Xavier Freixas , director of the Master's Degree in Finance and Banking
On October 19, the United States stock market regulatory body, the Security Exchange Commission (SEC), authorized the first Bitcoin ETF in history. Previously, the Chicago Mercantile Exchange had opened a Bitcoin futures market. All this, while, at the beginning of September, the self-proclaimed Emperor of El Salvador decided to give legal tender to Bitcoin and, at the end of the same month, the People's Bank of China announced the prohibition of all operations in virtual currencies. As I write this article, the price of Bitcoin is at € 54,003.36, and when you read it the price will be totally different. Since its launch, the price of a Bitcoin has risen dramatically, but with dizzying volatility, ranging from losses of 74% to gains of 305%. With the legitimacy conferred by being a form of investment recognized by the SEC, Bitcoin with the mathematical elegance underlying blockchain technology now seems to enter a phase of maturity, almost 13 years after its creation.
I'm surprised to see that some mutual funds have now started investing in Bitcoin. A priori, this decision could be justified by the high historical profitability of the cryptocurrency combined with the little correlation that its variations have with the stock market. These characteristics make Bitcoin attractive, following the criteria of Markowitz, whose research earned him the Nobel Prize in economics in 1990, since it would allow increasing the profitability of a portfolio without increasing its risk. However, historical returns do not predict future returns, and in the case of Bitcoin, as we are going to see, future performance is particularly difficult to predict.
Let's analyze the investment in Bitcoin from the perspective of the so-called value investment, by Benjamin Graham and Warren Buffet , and ask ourselves what is the business model? What added economic value is generated? What is the company's strategy on environmental, social, and governance issues? What defenses does the company have against potential competition?
Investing in Bitcoin is more like investing in philately, where we invest in a small piece of paper in the hope that others will be willing to pay more for it in the future
Let's start with the business model. If I buy a BBVA share, I buy a part of its profits, and for every euro invested I will obtain future profits that today I estimate at € 0.17 per year. Investing in Bitcoin, on the other hand, does not produce any profit, and this is the reason why it is difficult to predict the future evolution of its price. Economic value added, profit margin and EBITDA are also zero. Thus, from this point of view, investing in Bitcoin is more like investing in philately, where we invest in a small piece of paper in the hope that others will be willing to pay more for it in the future. The possibility of analyzing the dividend policy is not even considered. Ultimately, if we are based on discounted future dividends, the intrinsic value of Bitcoin is zero. In order for its price to increase, new investors must enter, as in a typical pyramid scheme.

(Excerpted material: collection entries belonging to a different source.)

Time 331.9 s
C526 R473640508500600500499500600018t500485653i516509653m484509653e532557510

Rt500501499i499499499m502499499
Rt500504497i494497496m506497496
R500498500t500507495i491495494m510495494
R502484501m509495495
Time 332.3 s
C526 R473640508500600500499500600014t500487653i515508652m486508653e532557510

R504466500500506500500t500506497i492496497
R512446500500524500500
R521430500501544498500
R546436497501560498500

If we examine the ESG criteria to determine the implications for environmental, social and governance issues, the outlook is bleak. First of all, Bitcoin is the currency per excellence of the deep web that is used to pay ransoms from kidnappings, and for more or less organized crime, money laundering, terrorist financing and tax evasion.
Second, it is an ecological catastrophe. To validate transactions, it is necessary for the so-called miners, acting in a decentralized way, to proceed to solve a mathematical problem whose complexity increases over time. The process requires power-consuming supercomputers, both for the computer and for cooling. In the case of Bitcoin, the process involved an annual consumption of 144.28 TWH (Terawatt hours), 0.66% of the energy produced on the planet, equivalent to the electricity consumption of Switzerland. Not surprisingly, then, Tesla CEO Elon Musk eventually distanced himself from Bitcoin trading.
The intrinsic value of Bitcoin is zero. In order for its price to increase, new investors must enter, as in a typical pyramid scheme.
Finally, as for possibles barriers to entry that limit competition, although it is currently estimated that Bitcoin has almost 90% of the market, there is no clear advantage of Bitcoin over its competitors, with the exception, of course, of the liquidity associated with it. volume of Bitcoin in "circulation". Let us remember that there are some 6,000 cryptocurrencies in the world and, although many of them may correspond to scams of the "take the money and run" type, the Ethereum platform, which issues the cryptocurrency Ether, sometimes called "the little sister of Bitcoin", allows, in addition to carrying out transactions, managing smart contracts.
In short, the well-known aphorism of Warren buffet “only when the tide goes out we know who was swimming naked” perfectly sums up the investment decision. If we buy Bitcoin we can make money, but the day the tide goes out we can lose all the accumulated capital. With cryptocurrencies we stopped investing in the stock market to speculate.